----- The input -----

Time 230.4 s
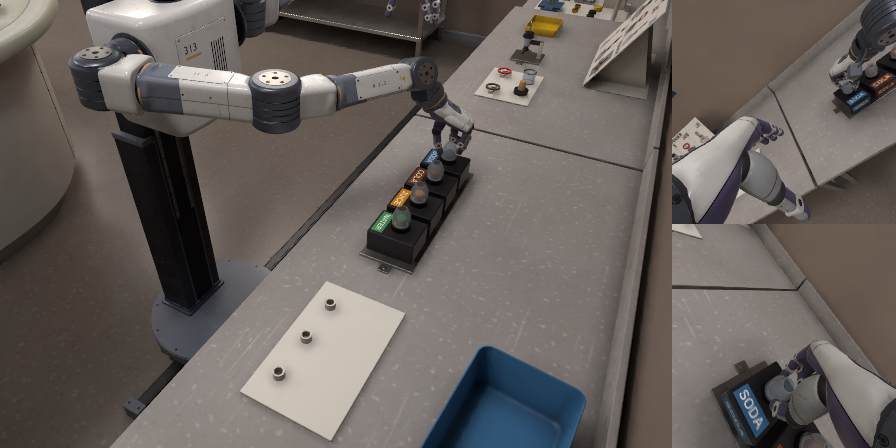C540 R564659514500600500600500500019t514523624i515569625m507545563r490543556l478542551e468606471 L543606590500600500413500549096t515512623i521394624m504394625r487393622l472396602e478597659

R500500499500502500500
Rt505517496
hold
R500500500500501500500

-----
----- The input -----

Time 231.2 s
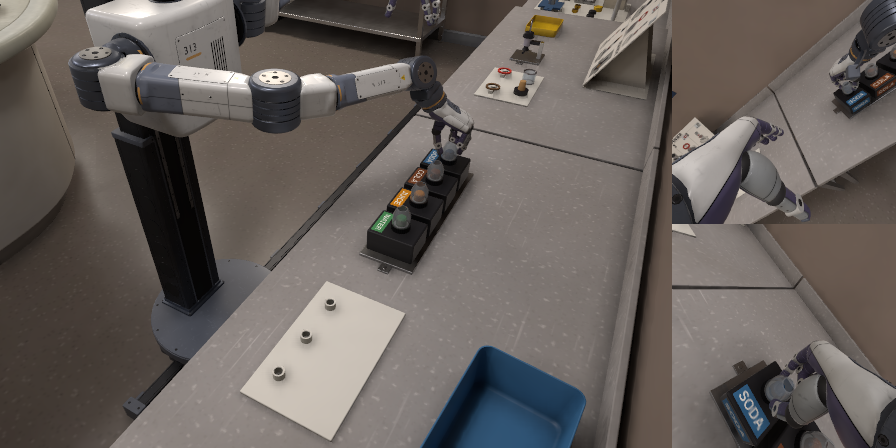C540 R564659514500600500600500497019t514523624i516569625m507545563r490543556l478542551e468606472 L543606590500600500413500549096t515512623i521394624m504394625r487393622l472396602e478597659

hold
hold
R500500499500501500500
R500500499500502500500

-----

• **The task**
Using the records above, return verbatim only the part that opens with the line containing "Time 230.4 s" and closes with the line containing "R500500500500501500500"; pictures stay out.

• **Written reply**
Time 230.4 s
C540 R564659514500600500600500500019t514523624i515569625m507545563r490543556l478542551e468606471 L543606590500600500413500549096t515512623i521394624m504394625r487393622l472396602e478597659

R500500499500502500500
Rt505517496
hold
R500500500500501500500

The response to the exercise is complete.